Su marido no la escuchó.

El contingente fue rodeado y emboscado.

—Se atreven a juzgarme sin ni siquiera conocerme —rugió el sublevado.

Micaela y sus hijos: Hipólito, de dieciocho años; y, Fernando, de diez, así como varios de sus familiares fueron apresados y llevados a Cusco, donde permanecieron presos en el convento de la Compañía de Jesús convertido en cuartel.

Fueron sometidos a interrogatorios y tormentos para poder ubicar al resto de las tropas revolucionarias, les prometían disminuir la pena si delataban a sus amigos, pero no lograron conseguir de ellos ninguna información.

Tras el correspondiente juicio, el visitador José Antonio Areche dictó sentencia el 15 de mayo de 1781 condenando a muerte a José Gabriel Condorcanqui, a su esposa, sus hijos y otros reos; una sentencia cruel, aunque dictada de acuerdo con las normas legales de la época para reos de rebeldía y traición.
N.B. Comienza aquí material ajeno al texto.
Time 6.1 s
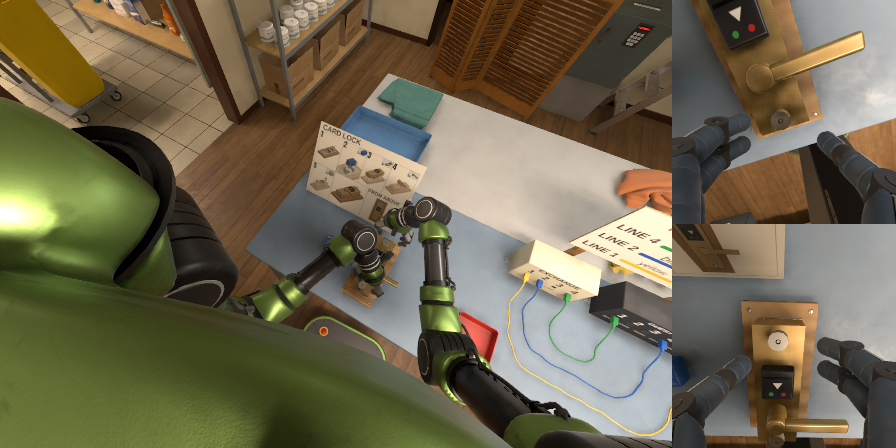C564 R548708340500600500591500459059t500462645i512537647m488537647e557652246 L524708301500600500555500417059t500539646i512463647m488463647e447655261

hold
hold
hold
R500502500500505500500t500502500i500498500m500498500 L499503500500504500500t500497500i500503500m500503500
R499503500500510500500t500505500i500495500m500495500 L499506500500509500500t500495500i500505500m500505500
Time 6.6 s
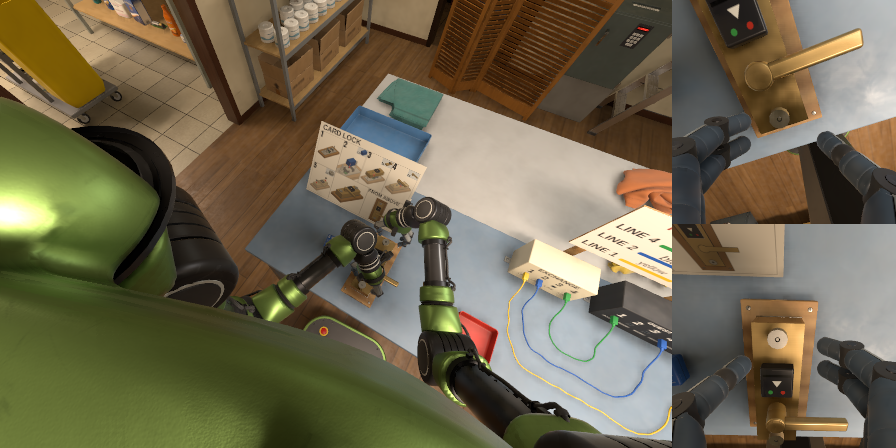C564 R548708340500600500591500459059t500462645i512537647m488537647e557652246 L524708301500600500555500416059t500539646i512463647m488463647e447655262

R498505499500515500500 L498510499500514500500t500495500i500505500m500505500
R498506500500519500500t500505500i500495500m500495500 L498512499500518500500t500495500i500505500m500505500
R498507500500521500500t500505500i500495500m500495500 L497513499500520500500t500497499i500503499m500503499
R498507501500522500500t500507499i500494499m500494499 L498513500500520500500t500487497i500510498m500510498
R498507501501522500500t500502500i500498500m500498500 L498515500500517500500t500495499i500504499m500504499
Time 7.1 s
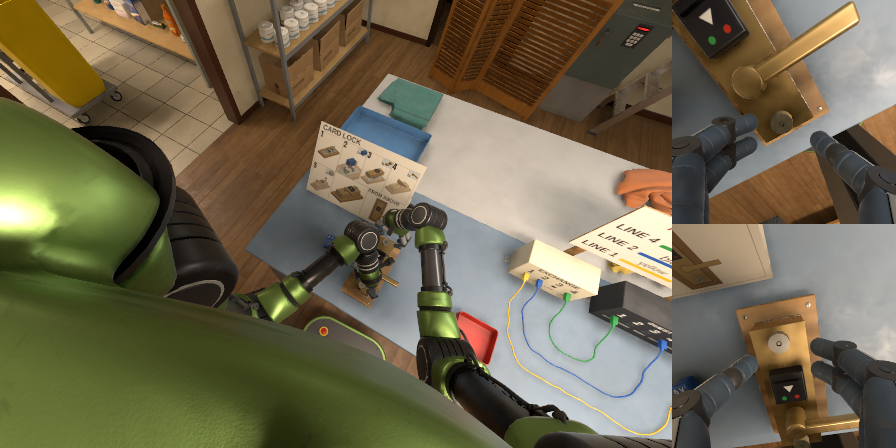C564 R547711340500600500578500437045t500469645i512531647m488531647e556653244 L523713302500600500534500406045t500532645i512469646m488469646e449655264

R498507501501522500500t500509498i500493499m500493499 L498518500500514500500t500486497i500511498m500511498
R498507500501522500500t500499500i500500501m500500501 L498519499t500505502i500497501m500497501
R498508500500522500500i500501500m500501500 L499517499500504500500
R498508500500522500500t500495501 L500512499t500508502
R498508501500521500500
La sentencia ordenaba el “descuartizamiento en vida para el jefe principal, mutilaciones y pena de muerte para los otros reos, amén de otros castigos”.

—Aquí solo hay dos culpables: Tú por sojuzgar a mi pueblo y yo por querer liberarlo —respondió al visitador Areche, un títere de la Corona que tenía instrucción de arrancar la insurrección de raíz.

El 18 de mayo de 1781 fueron llevados a la Plaza de Armas del Cusco para ser ejecutados uno a uno. A su hijo Hipólito primero le fue cortada la lengua, por haber hablado en contra de los españoles, y luego fue ahorcado.

Micaela y José Gabriel fueron obligados a presenciar la muerte de su hijo, y luego la hicieron subir a ella al tablado.

A la vista de su esposo y de su hijo Fernando, Micaela luchó con sus verdugos, hasta que finalmente la sometieron y le cortaron la lengua. Su cuello delgado no alcanzaba al torno para ahogarla: le echaron lazos al cuello que tiraban de uno y otro lado para estrangularla y terminaron de matarla a patadas en el estómago y los pechos.

Luego llevaron al centro de la plaza a Túpac Amaru, quien también fue sometido a una espantosa muerte: fue desmembrado y sus partes enviadas a diferentes pueblos de la región para ser exhibidos en las plazas públicas, alertando a sus habitantes sobre las consecuencias de rebelarse.

—Podrán matar al revolucionario, pero nunca la revolución… —palabras proféticas con las que murió Túpac Amaru.

Antes de morir, el Inca Túpac Amaru, exclamó:

Volveré y seré millones.

Túpac Amaru significa: serpiente en resplandor.

Mateo García Pumacahua alcanzó el grado de gobernador y es curioso que se le recuerde como prócer de la Independencia del Perú. Nunca comprendió que los hermanos deben permanecer en unión verdadera.

El día en que murió Tupac Amaru en el cielo volaron cóndores.